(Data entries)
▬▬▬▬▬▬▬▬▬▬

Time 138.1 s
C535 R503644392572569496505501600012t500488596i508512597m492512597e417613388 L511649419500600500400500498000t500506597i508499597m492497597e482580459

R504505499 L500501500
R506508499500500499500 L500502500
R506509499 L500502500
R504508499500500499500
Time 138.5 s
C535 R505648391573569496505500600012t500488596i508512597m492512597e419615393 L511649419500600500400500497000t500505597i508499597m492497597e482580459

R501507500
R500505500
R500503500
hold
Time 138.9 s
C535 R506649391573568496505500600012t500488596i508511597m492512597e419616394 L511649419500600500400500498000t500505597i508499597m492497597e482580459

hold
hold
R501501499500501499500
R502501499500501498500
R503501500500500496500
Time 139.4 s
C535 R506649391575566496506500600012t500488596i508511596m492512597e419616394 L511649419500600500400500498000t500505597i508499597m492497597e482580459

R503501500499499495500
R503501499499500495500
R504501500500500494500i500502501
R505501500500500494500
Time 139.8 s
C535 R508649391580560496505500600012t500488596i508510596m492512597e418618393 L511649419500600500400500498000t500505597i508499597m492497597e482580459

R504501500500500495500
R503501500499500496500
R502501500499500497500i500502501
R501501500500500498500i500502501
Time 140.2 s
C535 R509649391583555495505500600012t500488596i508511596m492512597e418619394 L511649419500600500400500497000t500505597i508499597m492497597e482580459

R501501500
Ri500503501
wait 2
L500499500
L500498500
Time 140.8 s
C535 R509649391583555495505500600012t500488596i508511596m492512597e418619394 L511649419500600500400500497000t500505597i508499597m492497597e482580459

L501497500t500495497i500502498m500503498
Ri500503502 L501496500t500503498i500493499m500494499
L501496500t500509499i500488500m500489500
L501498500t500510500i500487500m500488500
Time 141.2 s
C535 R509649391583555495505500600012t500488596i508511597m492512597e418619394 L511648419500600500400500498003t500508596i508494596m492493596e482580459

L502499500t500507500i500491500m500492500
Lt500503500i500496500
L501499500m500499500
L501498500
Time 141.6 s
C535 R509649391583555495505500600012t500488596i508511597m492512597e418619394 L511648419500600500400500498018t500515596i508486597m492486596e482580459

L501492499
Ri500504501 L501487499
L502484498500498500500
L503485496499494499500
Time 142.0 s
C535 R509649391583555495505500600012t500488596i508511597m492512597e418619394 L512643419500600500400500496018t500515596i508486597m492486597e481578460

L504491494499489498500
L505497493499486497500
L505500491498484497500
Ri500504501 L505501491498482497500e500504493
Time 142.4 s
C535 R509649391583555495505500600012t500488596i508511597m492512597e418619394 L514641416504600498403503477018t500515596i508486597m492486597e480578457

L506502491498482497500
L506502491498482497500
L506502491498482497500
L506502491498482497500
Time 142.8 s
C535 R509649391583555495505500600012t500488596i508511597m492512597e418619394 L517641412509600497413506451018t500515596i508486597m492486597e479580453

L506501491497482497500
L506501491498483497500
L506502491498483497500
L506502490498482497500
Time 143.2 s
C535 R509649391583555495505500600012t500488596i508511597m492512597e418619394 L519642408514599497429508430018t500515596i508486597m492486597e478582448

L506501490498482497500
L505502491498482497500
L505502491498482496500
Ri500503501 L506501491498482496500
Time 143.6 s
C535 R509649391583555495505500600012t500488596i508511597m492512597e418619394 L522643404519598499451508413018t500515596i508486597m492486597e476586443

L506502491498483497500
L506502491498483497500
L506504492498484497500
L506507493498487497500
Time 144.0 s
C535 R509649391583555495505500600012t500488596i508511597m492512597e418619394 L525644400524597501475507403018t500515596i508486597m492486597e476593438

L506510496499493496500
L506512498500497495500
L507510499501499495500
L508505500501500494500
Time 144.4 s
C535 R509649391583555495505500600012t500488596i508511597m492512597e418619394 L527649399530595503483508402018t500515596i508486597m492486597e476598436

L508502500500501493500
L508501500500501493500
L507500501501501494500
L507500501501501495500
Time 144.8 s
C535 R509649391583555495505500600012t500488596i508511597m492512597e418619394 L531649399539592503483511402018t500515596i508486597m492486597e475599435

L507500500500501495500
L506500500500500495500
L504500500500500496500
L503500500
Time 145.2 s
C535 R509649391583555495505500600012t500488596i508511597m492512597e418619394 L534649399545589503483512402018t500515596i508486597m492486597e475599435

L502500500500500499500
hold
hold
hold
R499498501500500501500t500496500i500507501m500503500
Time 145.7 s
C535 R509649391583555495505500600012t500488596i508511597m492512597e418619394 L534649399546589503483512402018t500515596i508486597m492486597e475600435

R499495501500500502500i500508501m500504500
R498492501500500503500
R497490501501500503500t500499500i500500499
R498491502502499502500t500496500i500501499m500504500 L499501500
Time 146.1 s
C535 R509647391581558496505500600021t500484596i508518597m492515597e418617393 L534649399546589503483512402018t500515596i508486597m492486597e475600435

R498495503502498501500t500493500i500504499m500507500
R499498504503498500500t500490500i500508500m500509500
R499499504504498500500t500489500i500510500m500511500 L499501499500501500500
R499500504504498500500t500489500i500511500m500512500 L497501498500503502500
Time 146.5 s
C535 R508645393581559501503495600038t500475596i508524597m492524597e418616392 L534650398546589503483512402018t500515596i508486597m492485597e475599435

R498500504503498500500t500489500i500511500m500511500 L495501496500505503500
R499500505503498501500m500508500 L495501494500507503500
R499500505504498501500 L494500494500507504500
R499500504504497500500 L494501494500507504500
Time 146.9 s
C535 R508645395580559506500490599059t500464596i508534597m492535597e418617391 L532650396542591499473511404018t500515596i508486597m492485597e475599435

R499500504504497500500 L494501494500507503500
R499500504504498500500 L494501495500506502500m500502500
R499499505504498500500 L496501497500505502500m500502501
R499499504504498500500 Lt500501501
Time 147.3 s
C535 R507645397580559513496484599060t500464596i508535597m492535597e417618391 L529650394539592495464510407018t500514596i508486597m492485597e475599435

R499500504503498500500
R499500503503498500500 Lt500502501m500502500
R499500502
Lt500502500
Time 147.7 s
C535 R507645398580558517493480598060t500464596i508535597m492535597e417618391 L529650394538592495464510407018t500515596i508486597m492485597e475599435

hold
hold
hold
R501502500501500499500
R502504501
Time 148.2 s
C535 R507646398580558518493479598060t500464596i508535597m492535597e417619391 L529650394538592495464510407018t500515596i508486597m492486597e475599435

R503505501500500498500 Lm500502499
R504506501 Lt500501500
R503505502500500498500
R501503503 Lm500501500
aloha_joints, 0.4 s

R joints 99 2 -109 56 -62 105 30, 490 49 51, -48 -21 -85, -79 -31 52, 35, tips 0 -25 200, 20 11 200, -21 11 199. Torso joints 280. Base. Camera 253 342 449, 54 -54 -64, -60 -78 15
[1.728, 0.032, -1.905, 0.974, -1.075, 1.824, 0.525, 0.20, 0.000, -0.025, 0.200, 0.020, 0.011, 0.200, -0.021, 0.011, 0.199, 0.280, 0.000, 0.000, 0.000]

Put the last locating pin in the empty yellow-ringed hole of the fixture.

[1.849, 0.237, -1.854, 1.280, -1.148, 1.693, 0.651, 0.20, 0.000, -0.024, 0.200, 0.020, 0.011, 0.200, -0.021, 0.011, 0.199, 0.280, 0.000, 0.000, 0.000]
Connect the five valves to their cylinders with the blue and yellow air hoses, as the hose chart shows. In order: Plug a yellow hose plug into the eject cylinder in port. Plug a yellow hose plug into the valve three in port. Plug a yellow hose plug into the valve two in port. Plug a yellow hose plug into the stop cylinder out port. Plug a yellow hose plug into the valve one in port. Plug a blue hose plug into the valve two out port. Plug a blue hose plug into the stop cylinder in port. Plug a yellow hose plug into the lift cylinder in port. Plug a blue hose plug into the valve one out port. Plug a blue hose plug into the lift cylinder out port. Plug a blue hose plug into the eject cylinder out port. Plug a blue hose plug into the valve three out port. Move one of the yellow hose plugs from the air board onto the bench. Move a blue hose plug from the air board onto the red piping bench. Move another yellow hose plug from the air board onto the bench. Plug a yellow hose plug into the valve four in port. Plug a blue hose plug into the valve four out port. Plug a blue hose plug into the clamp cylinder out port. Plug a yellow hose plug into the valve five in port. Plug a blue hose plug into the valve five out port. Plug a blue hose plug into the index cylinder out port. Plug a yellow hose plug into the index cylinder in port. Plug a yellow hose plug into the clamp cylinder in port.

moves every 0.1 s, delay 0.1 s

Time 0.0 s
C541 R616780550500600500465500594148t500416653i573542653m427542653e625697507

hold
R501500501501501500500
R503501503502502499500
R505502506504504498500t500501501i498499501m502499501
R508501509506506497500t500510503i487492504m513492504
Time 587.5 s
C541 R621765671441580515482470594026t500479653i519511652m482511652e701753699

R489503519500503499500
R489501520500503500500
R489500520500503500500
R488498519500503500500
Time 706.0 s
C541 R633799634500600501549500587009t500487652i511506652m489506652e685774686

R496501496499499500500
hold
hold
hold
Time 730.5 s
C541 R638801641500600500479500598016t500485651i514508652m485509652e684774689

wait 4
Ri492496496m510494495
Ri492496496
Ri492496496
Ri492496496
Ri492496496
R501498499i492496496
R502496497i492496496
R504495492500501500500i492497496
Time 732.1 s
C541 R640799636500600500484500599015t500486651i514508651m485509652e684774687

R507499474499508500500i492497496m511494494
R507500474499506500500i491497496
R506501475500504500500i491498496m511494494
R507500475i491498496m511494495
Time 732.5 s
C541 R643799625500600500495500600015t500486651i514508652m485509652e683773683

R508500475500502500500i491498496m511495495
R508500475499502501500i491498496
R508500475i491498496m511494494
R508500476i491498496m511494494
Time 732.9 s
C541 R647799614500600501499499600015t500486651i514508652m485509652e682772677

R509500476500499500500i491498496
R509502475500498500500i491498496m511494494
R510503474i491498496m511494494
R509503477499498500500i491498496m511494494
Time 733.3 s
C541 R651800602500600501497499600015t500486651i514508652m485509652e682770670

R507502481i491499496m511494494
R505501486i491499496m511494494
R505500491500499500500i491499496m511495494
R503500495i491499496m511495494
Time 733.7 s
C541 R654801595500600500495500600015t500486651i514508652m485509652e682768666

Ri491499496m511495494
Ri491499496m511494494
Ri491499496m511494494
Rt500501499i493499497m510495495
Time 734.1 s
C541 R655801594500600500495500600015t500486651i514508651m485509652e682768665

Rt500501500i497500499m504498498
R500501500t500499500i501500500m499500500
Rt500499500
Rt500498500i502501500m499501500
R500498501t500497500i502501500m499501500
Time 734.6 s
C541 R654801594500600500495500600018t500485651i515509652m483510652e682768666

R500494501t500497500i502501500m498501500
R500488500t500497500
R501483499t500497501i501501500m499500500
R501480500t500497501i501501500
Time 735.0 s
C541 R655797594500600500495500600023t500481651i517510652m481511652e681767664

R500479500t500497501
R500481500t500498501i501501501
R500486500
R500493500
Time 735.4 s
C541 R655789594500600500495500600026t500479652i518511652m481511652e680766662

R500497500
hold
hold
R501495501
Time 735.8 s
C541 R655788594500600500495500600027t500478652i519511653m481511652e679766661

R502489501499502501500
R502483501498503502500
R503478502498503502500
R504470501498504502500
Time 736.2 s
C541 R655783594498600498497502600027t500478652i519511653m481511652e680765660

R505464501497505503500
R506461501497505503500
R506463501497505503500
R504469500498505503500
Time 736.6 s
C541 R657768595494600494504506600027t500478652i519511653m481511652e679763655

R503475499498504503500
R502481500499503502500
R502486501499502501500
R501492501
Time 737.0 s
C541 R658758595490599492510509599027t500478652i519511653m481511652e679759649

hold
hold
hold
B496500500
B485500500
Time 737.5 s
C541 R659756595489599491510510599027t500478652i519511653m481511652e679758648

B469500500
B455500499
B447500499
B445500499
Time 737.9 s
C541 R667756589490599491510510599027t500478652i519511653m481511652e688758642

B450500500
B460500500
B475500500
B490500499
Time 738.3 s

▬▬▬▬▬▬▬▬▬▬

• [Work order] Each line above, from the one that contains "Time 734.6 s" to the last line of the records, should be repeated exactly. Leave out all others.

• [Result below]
Time 734.6 s
C541 R654801594500600500495500600018t500485651i515509652m483510652e682768666

R500494501t500497500i502501500m498501500
R500488500t500497500
R501483499t500497501i501501500m499500500
R501480500t500497501i501501500
Time 735.0 s
C541 R655797594500600500495500600023t500481651i517510652m481511652e681767664

R500479500t500497501
R500481500t500498501i501501501
R500486500
R500493500
Time 735.4 s
C541 R655789594500600500495500600026t500479652i518511652m481511652e680766662

R500497500
hold
hold
R501495501
Time 735.8 s
C541 R655788594500600500495500600027t500478652i519511653m481511652e679766661

R502489501499502501500
R502483501498503502500
R503478502498503502500
R504470501498504502500
Time 736.2 s
C541 R655783594498600498497502600027t500478652i519511653m481511652e680765660

R505464501497505503500
R506461501497505503500
R506463501497505503500
R504469500498505503500
Time 736.6 s
C541 R657768595494600494504506600027t500478652i519511653m481511652e679763655

R503475499498504503500
R502481500499503502500
R502486501499502501500
R501492501
Time 737.0 s
C541 R658758595490599492510509599027t500478652i519511653m481511652e679759649

hold
hold
hold
B496500500
B485500500
Time 737.5 s
C541 R659756595489599491510510599027t500478652i519511653m481511652e679758648

B469500500
B455500499
B447500499
B445500499
Time 737.9 s
C541 R667756589490599491510510599027t500478652i519511653m481511652e688758642

B450500500
B460500500
B475500500
B490500499
Time 738.3 s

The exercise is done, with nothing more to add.